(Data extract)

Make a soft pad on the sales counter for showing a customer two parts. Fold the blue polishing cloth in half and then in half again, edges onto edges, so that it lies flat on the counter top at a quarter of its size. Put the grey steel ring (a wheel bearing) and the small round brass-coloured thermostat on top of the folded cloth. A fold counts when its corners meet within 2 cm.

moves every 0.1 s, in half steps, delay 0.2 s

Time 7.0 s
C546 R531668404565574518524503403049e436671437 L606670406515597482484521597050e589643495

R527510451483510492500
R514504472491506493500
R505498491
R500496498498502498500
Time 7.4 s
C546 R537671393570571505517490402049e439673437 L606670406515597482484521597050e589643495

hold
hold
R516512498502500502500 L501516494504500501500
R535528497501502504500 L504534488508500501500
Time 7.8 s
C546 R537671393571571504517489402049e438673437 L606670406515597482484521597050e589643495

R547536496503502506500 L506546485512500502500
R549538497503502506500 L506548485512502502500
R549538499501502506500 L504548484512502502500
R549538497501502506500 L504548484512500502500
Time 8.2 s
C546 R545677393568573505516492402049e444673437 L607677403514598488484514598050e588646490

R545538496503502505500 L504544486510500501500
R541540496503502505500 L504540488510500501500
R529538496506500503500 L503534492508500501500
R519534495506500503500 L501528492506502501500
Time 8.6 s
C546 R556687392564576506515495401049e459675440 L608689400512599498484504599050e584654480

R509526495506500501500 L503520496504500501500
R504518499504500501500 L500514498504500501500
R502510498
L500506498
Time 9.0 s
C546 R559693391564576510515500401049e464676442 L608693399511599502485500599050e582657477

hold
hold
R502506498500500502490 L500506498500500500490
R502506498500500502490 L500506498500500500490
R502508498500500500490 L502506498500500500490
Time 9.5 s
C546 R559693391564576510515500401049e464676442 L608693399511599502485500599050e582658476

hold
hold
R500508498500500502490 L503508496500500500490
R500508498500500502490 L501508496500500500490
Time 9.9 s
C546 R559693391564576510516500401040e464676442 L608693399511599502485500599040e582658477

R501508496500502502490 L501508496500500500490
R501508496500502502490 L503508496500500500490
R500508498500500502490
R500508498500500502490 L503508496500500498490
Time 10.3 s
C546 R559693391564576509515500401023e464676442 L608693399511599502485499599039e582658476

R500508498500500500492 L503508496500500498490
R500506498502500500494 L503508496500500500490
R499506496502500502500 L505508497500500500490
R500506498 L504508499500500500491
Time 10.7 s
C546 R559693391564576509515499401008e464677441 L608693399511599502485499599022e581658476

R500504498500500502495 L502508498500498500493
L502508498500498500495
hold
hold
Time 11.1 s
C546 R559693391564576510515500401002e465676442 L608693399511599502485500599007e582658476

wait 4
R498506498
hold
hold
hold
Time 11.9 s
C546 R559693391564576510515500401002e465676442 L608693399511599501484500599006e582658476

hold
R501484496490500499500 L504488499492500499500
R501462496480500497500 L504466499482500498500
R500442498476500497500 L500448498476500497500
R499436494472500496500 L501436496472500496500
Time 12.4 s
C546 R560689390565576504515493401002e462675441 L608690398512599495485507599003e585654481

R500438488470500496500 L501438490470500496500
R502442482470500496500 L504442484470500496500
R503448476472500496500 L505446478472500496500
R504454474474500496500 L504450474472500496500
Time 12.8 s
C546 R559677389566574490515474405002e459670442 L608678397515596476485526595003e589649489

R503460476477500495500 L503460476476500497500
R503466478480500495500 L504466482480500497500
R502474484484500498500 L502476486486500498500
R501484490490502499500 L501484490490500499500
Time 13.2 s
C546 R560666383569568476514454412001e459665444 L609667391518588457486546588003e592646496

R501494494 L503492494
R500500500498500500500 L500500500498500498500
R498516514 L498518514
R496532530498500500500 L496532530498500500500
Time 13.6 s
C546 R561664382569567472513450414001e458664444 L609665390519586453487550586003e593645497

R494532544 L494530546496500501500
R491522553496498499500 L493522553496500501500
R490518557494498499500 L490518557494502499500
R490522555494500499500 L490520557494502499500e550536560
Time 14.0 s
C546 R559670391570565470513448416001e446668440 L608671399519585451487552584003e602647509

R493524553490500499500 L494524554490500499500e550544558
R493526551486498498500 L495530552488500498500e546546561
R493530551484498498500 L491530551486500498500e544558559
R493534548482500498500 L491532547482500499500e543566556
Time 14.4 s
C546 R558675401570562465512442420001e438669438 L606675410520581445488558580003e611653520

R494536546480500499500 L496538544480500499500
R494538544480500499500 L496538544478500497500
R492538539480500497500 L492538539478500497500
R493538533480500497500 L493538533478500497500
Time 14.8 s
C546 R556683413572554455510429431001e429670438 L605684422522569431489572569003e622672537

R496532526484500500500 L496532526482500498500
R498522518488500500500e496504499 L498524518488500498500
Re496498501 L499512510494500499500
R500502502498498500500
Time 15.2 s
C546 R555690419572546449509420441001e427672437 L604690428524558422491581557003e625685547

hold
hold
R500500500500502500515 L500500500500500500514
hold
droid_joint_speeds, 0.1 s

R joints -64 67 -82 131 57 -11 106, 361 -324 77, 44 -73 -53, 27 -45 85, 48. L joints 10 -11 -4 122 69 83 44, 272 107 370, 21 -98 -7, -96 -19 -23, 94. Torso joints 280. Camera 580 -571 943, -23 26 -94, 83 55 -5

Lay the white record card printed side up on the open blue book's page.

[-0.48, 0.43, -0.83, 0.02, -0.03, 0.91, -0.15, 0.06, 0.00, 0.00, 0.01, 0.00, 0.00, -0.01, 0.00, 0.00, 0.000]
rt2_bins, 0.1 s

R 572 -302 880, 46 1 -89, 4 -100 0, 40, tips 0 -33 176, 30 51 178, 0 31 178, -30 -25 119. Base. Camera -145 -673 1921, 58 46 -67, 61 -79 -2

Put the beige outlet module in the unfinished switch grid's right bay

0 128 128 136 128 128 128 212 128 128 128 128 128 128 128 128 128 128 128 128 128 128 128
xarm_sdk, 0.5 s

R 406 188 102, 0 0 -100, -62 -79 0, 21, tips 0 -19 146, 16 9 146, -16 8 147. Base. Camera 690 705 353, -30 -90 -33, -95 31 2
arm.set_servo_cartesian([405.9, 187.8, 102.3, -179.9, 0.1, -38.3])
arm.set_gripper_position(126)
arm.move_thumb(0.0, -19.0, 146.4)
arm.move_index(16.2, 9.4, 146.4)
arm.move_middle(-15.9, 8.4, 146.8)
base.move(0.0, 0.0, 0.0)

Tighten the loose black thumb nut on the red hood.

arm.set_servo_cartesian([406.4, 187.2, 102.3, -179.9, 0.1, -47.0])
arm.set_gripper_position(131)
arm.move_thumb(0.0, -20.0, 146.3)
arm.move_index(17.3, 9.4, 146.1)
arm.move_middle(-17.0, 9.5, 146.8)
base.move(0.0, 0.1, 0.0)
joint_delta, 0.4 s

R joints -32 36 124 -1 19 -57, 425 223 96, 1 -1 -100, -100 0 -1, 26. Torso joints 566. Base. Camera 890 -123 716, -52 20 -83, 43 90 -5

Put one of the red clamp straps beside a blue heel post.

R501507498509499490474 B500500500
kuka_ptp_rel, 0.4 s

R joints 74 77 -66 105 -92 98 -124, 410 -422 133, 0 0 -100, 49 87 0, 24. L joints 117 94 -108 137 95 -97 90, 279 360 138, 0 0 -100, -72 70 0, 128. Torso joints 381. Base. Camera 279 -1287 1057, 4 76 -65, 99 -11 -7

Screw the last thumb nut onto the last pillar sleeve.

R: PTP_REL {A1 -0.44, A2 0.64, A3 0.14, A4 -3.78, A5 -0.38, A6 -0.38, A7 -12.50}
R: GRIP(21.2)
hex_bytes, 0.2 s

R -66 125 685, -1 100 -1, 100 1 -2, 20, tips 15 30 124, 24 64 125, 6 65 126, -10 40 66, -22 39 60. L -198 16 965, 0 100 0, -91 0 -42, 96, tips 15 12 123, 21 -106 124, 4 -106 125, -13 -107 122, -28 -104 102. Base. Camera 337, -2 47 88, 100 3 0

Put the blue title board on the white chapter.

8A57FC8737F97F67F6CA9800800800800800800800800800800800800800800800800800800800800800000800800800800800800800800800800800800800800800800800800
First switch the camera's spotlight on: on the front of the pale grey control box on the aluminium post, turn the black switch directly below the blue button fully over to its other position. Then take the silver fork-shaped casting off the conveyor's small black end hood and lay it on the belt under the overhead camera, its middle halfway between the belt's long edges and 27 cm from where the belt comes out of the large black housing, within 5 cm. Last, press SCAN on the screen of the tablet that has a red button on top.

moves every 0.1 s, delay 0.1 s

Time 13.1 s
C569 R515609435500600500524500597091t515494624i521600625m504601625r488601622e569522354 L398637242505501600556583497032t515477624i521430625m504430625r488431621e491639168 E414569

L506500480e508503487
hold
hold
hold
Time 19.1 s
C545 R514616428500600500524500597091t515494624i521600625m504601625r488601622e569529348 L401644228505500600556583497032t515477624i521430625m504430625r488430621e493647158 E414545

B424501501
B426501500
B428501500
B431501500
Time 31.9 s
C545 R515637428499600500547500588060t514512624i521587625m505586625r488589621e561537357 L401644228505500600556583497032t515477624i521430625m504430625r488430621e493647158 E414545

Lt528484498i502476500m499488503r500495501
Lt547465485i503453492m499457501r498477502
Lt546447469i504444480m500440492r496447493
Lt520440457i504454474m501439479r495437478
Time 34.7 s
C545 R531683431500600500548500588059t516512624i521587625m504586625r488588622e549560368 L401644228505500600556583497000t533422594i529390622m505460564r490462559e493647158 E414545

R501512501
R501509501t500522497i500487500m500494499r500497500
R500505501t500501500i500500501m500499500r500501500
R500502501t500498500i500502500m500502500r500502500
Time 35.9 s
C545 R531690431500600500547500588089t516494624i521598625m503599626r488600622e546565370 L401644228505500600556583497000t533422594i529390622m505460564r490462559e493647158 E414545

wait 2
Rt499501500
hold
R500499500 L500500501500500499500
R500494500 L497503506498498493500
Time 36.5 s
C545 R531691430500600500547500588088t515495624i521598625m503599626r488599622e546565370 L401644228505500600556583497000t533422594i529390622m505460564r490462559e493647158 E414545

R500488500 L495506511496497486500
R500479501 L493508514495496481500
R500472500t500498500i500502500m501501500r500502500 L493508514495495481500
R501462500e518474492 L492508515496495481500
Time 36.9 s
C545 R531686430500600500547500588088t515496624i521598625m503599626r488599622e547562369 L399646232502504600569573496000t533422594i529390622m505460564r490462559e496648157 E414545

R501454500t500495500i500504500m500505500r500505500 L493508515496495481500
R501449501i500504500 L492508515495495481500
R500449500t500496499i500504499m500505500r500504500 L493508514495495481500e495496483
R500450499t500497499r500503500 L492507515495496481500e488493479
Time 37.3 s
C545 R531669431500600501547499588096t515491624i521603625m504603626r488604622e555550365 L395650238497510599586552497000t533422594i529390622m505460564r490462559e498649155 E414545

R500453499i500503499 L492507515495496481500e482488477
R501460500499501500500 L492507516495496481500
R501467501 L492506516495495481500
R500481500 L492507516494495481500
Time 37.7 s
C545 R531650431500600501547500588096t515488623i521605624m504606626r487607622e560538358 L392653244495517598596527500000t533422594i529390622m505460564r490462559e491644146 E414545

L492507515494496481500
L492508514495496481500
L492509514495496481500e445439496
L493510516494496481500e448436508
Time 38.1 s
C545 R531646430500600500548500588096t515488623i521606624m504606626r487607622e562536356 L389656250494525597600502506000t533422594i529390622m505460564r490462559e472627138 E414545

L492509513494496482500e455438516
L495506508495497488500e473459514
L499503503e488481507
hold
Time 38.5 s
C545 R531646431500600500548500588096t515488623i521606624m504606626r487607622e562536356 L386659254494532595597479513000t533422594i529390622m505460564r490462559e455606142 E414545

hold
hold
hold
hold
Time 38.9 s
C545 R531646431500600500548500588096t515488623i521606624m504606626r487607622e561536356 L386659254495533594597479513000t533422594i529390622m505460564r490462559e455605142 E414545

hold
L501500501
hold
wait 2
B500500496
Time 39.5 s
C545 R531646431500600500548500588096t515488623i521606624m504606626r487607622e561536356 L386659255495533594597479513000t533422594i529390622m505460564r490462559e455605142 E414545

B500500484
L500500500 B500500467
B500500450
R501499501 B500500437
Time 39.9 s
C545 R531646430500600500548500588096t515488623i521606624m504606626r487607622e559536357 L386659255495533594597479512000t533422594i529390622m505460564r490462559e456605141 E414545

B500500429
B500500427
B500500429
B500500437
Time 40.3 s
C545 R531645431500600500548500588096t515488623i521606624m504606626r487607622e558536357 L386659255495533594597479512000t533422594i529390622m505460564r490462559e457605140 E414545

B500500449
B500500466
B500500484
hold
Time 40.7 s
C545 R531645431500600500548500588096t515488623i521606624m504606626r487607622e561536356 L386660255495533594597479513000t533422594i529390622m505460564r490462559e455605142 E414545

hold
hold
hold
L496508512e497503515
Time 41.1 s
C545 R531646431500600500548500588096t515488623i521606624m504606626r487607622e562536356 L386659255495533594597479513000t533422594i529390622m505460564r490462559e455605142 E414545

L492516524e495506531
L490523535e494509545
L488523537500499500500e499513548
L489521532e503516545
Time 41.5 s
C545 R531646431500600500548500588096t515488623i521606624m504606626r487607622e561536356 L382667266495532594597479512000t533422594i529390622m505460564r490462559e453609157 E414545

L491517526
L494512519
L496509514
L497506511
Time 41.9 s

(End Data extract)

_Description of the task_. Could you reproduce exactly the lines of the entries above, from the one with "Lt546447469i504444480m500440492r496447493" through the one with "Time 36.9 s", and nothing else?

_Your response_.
Lt546447469i504444480m500440492r496447493
Lt520440457i504454474m501439479r495437478
Time 34.7 s
C545 R531683431500600500548500588059t516512624i521587625m504586625r488588622e549560368 L401644228505500600556583497000t533422594i529390622m505460564r490462559e493647158 E414545

R501512501
R501509501t500522497i500487500m500494499r500497500
R500505501t500501500i500500501m500499500r500501500
R500502501t500498500i500502500m500502500r500502500
Time 35.9 s
C545 R531690431500600500547500588089t516494624i521598625m503599626r488600622e546565370 L401644228505500600556583497000t533422594i529390622m505460564r490462559e493647158 E414545

wait 2
Rt499501500
hold
R500499500 L500500501500500499500
R500494500 L497503506498498493500
Time 36.5 s
C545 R531691430500600500547500588088t515495624i521598625m503599626r488599622e546565370 L401644228505500600556583497000t533422594i529390622m505460564r490462559e493647158 E414545

R500488500 L495506511496497486500
R500479501 L493508514495496481500
R500472500t500498500i500502500m501501500r500502500 L493508514495495481500
R501462500e518474492 L492508515496495481500
Time 36.9 s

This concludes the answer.